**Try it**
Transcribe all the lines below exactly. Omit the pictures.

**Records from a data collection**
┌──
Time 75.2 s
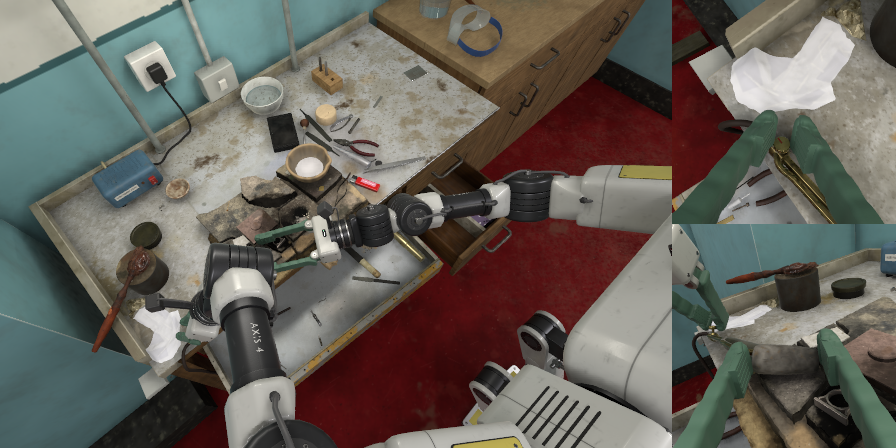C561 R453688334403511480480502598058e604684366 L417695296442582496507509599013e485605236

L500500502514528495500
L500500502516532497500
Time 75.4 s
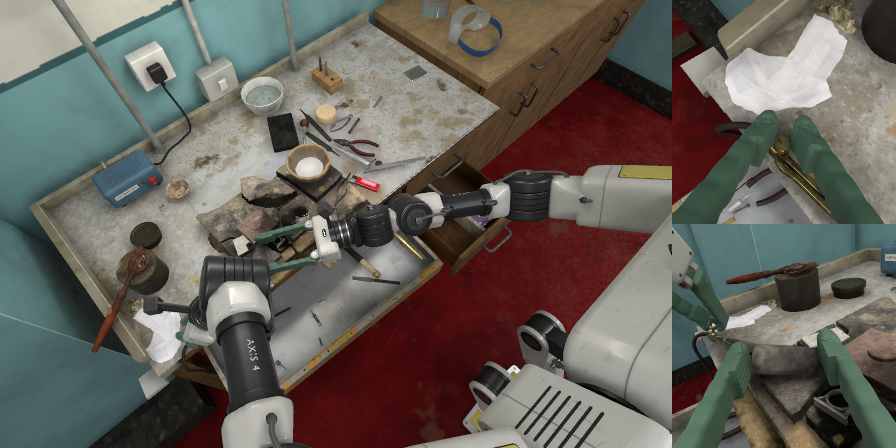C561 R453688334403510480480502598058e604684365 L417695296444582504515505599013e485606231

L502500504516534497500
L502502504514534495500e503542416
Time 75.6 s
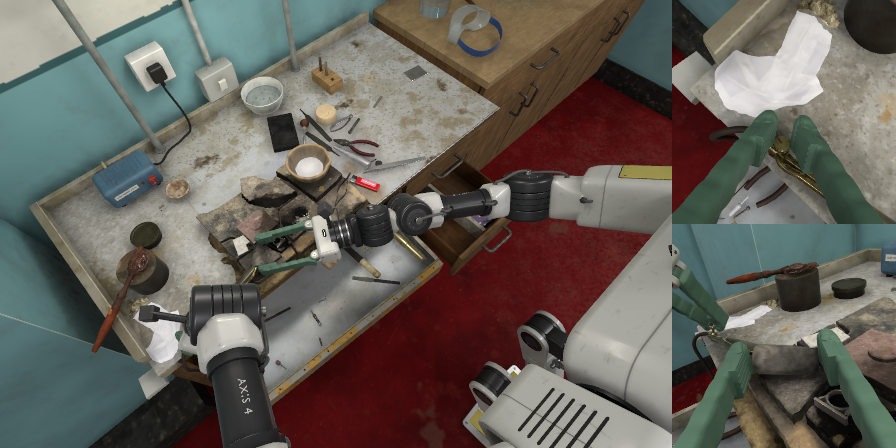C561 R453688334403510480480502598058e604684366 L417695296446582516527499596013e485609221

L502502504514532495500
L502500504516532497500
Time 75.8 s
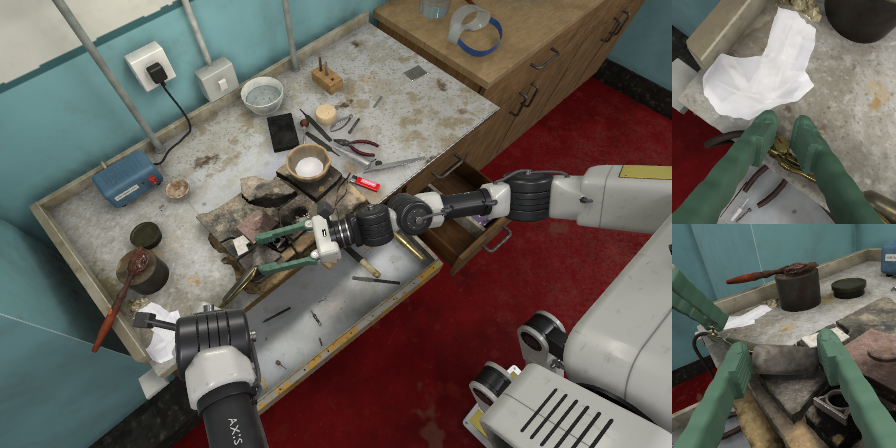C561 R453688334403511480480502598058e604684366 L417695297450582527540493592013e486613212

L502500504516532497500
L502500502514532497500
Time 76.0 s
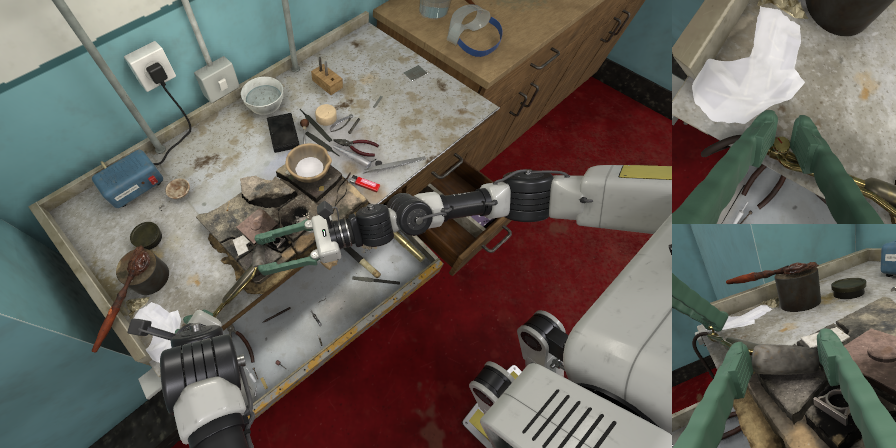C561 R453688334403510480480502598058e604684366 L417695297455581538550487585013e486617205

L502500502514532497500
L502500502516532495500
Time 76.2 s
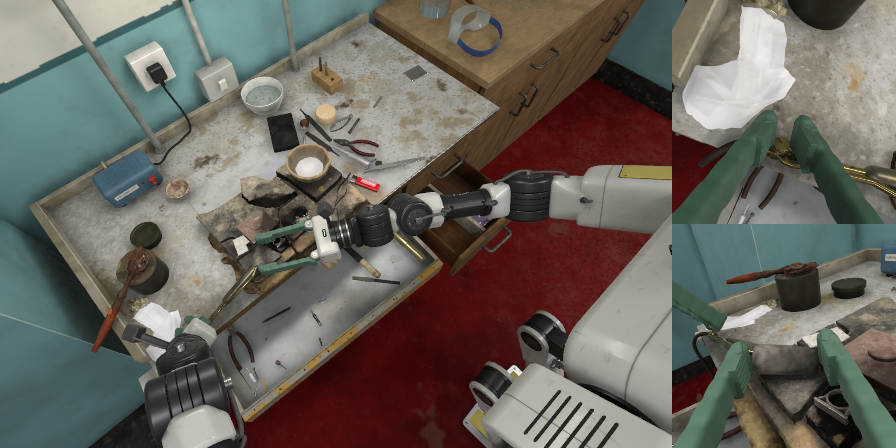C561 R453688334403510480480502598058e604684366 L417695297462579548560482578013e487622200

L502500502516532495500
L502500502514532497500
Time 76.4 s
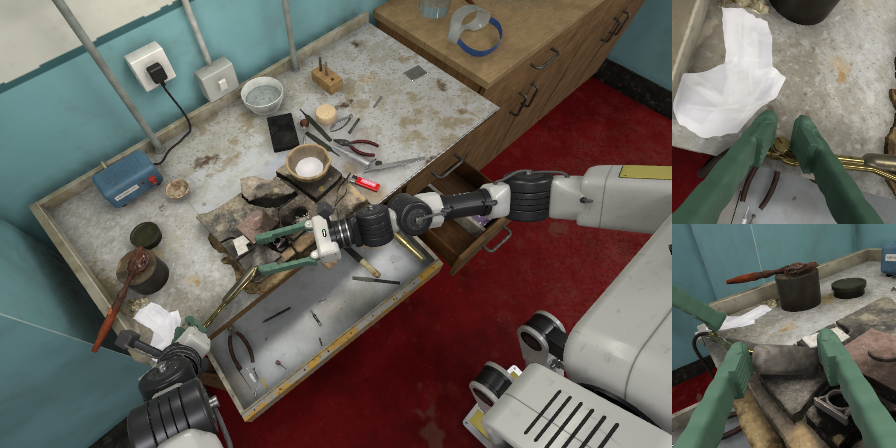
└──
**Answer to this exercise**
Time 75.2 s
C561 R453688334403511480480502598058e604684366 L417695296442582496507509599013e485605236

L500500502514528495500
L500500502516532497500
Time 75.4 s
C561 R453688334403510480480502598058e604684365 L417695296444582504515505599013e485606231

L502500504516534497500
L502502504514534495500e503542416
Time 75.6 s
C561 R453688334403510480480502598058e604684366 L417695296446582516527499596013e485609221

L502502504514532495500
L502500504516532497500
Time 75.8 s
C561 R453688334403511480480502598058e604684366 L417695297450582527540493592013e486613212

L502500504516532497500
L502500502514532497500
Time 76.0 s
C561 R453688334403510480480502598058e604684366 L417695297455581538550487585013e486617205

L502500502514532497500
L502500502516532495500
Time 76.2 s
C561 R453688334403510480480502598058e604684366 L417695297462579548560482578013e487622200

L502500502516532495500
L502500502514532497500
Time 76.4 s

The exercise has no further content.